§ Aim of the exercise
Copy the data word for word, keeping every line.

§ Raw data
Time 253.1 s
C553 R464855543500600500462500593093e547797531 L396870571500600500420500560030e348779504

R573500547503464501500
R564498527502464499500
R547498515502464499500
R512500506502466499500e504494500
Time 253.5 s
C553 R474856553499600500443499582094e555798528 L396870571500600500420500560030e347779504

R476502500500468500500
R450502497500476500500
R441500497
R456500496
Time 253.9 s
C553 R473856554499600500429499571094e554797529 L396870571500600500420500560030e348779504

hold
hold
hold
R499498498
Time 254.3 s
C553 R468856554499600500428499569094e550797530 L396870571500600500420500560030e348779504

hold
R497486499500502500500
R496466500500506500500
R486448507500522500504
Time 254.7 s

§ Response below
Time 253.1 s
C553 R464855543500600500462500593093e547797531 L396870571500600500420500560030e348779504

R573500547503464501500
R564498527502464499500
R547498515502464499500
R512500506502466499500e504494500
Time 253.5 s
C553 R474856553499600500443499582094e555798528 L396870571500600500420500560030e347779504

R476502500500468500500
R450502497500476500500
R441500497
R456500496
Time 253.9 s
C553 R473856554499600500429499571094e554797529 L396870571500600500420500560030e348779504

hold
hold
hold
R499498498
Time 254.3 s
C553 R468856554499600500428499569094e550797530 L396870571500600500420500560030e348779504

hold
R497486499500502500500
R496466500500506500500
R486448507500522500504
Time 254.7 s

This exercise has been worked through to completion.